ECLI:NL:RBOVE:2021:397
Rechtbank Overijssel
- Eerste aanleg - enkelvoudig
- Rechtspraak.nl
Afwijzing verzoek tot vaststelling van een dwangakkoord in het kader van de schuldsaneringsregeling
Op 5 januari 2021 heeft de Rechtbank Overijssel uitspraak gedaan in een zaak waarin verzoekster, een naamloze vennootschap, een verzoek tot vaststelling van een dwangakkoord indiende. Dit verzoek was ingediend in het kader van de wettelijke schuldsaneringsregeling. Tijdens de behandeling van het verzoek op 7 september 2020, werd een tussenvonnis gewezen op 21 september 2020, waarin verzoekster werd opgedragen om uiterlijk 9 november 2020 bewijs te leveren van de inschrijving van haar echtscheidingsbeschikking in de registers van de burgerlijke stand. De schuldenlast van verzoekster bestond uit één schuld aan ING Bank N.V. van € 53.753,32, waarvoor verzoekster een prognosevoorstel deed van 6,63% over een periode van drie jaar. Dit aanbod werd door ING afgewezen, die in plaats daarvan een betalingsregeling van € 50,-- per maand voorstelde.

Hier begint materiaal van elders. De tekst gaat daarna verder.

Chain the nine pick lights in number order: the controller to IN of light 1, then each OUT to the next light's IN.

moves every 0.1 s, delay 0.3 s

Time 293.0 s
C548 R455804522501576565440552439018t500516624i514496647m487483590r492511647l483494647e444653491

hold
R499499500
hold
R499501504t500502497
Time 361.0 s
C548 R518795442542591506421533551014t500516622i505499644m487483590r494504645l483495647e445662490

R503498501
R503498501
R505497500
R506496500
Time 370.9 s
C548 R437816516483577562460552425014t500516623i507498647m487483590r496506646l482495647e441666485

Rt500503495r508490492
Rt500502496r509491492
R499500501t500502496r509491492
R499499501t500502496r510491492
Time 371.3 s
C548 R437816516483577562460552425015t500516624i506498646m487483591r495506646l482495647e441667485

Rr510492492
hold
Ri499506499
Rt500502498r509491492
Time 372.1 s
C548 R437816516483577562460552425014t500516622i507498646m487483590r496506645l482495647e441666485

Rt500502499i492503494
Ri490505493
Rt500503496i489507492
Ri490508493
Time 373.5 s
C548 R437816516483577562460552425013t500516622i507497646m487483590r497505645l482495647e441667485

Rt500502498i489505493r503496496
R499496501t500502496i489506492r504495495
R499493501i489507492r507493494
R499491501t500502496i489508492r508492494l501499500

Verzoekster ontving ten tijde van de indiening van het verzoek een WW-uitkering, maar was halverwege september 2020 in dienst getreden met een nettoloon van € 1.604,38 per maand. Op 7 december 2020 werd de echtscheidingsbeschikking ingeschreven, waardoor verzoekster niet langer afhankelijk was van de medewerking van haar ex-partner. De rechtbank concludeerde dat de financiële situatie van verzoekster was verbeterd en dat er een aanzienlijk hoger aanbod aan ING kon worden gedaan dan eerder was voorgesteld. Hierdoor kon niet meer worden gesteld dat het maximaal haalbare aan ING was aangeboden.
De rechtbank heeft daarom het verzoek van verzoekster om ING te bevelen in te stemmen met de schuldregeling afgewezen, en het verzoek ex artikel 287a van de Faillissementswet werd afgewezen. Deze uitspraak werd gedaan door mr. A.H. Margadant ter openbare terechtzitting.